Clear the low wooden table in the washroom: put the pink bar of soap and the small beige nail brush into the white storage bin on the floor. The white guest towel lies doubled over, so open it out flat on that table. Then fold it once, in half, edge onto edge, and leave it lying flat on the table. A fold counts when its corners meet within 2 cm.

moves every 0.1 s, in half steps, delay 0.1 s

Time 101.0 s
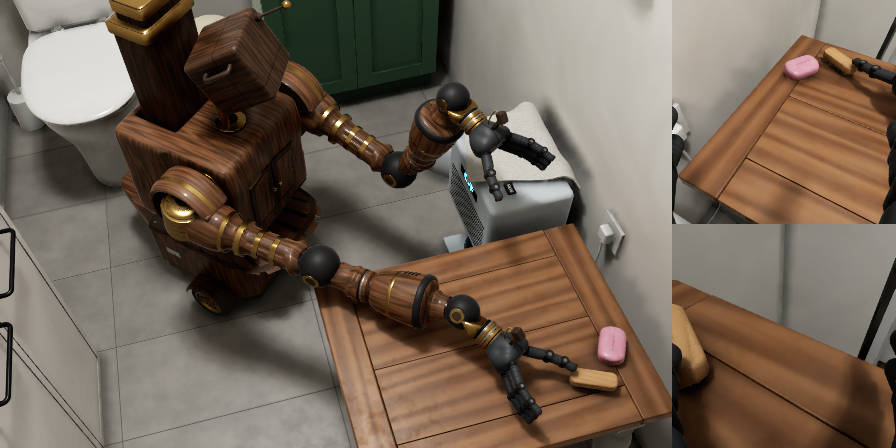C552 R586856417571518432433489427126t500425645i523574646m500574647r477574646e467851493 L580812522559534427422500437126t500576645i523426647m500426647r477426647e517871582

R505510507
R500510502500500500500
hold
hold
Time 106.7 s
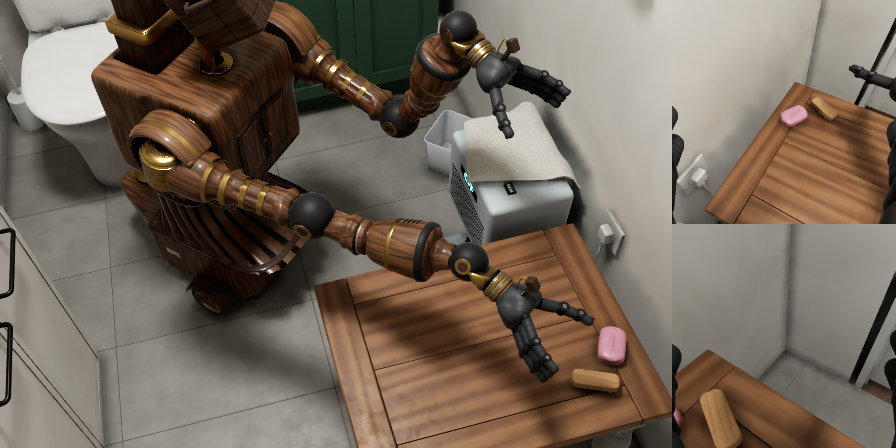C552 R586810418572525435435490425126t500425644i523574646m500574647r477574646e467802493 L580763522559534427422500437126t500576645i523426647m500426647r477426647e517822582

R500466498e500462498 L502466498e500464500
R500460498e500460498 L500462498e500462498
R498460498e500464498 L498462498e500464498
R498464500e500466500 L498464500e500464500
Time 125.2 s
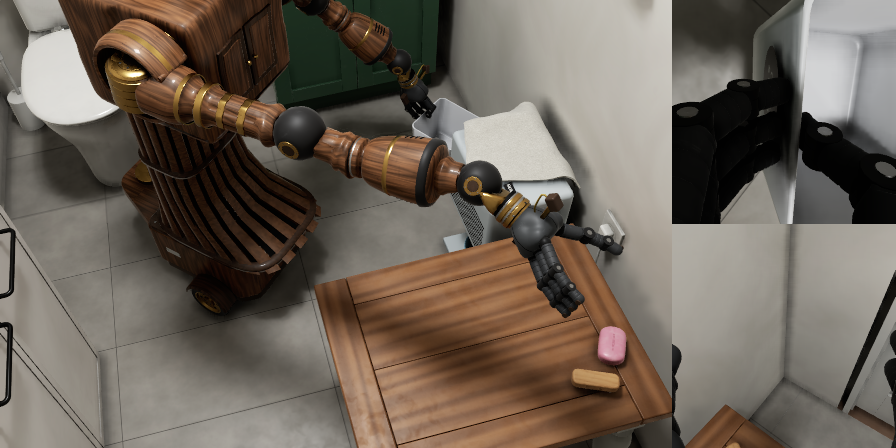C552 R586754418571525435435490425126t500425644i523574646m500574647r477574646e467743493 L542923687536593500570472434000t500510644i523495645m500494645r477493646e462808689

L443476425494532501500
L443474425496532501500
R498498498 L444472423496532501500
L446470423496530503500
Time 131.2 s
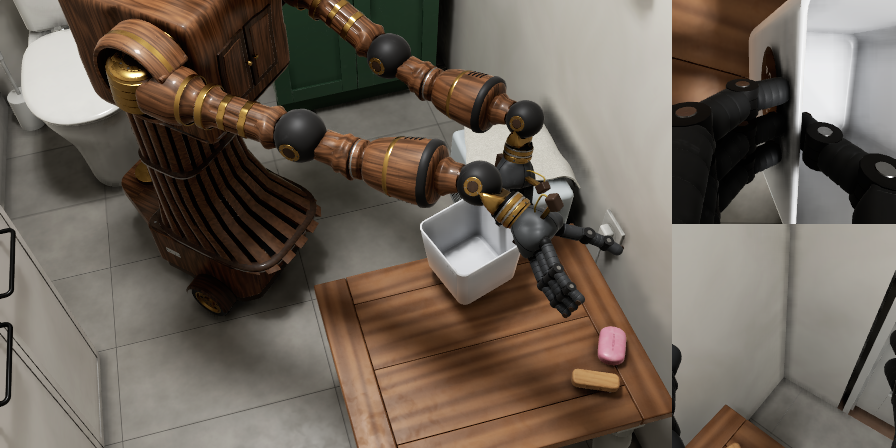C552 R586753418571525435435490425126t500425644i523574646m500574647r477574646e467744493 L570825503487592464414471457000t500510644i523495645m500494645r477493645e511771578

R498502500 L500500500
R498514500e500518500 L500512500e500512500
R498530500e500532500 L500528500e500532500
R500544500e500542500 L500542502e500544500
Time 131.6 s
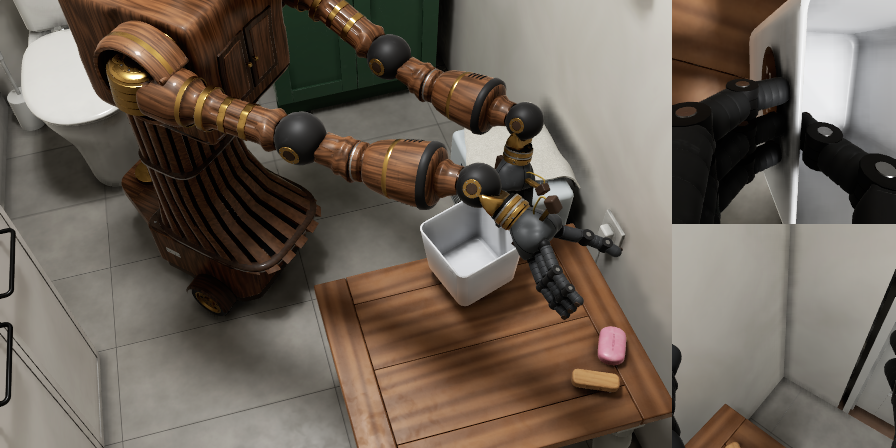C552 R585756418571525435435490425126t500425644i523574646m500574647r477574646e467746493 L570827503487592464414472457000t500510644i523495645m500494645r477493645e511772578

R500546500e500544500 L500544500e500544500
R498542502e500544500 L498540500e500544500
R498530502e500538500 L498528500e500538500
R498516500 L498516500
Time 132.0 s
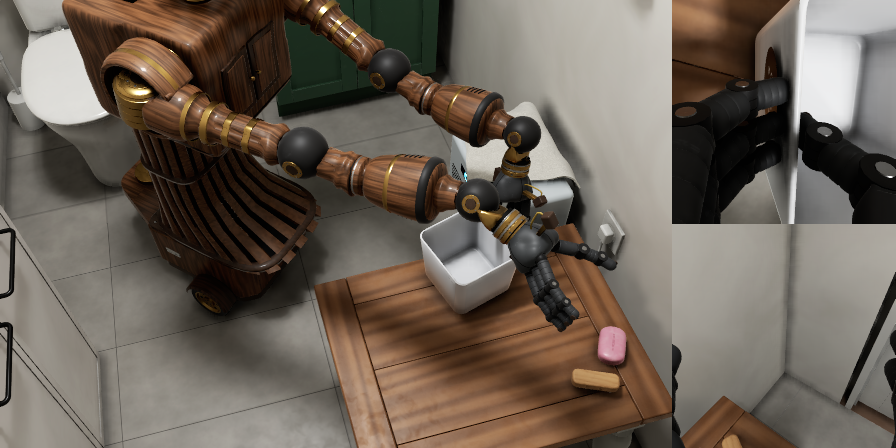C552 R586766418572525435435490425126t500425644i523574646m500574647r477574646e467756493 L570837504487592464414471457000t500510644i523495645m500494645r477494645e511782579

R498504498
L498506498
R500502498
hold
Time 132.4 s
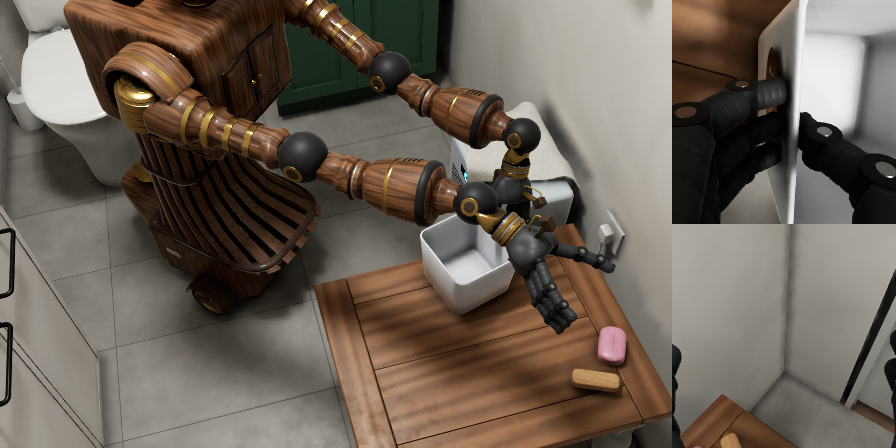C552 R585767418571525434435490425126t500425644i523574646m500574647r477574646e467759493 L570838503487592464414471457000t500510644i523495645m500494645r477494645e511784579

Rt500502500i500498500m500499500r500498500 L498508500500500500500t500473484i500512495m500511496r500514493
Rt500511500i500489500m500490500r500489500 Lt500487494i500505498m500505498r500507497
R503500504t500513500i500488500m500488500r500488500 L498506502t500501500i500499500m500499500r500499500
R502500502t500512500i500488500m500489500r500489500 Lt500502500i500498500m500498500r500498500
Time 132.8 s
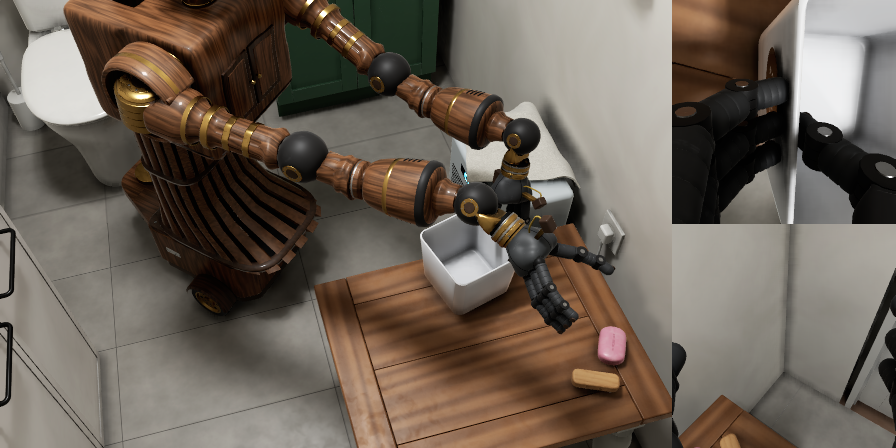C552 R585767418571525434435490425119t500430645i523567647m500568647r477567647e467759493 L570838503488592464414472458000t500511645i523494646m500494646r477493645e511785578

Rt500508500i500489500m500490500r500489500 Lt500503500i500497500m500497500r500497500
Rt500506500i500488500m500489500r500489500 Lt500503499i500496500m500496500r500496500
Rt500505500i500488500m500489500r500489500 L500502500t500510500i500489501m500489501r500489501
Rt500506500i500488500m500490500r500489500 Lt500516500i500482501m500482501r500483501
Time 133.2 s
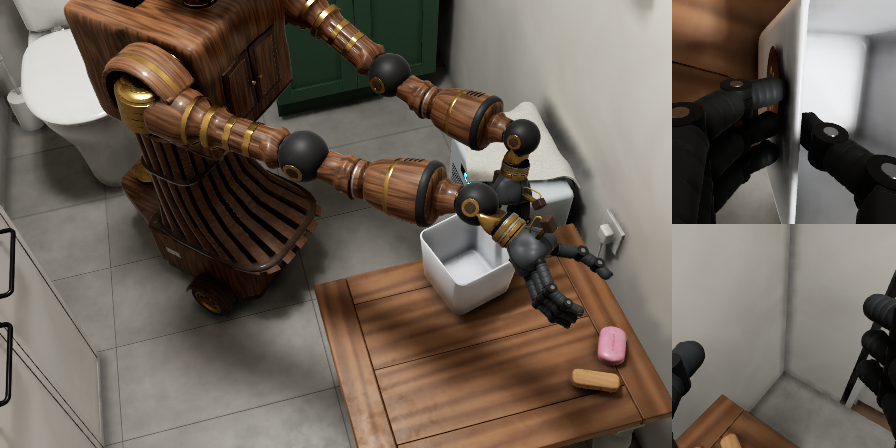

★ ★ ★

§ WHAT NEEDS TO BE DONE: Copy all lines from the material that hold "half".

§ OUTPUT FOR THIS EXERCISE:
Clear the low wooden table in the washroom: put the pink bar of soap and the small beige nail brush into the white storage bin on the floor. The white guest towel lies doubled over, so open it out flat on that table. Then fold it once, in half, edge onto edge, and leave it lying flat on the table. A fold counts when its corners meet within 2 cm.
moves every 0.1 s, in half steps, delay 0.1 s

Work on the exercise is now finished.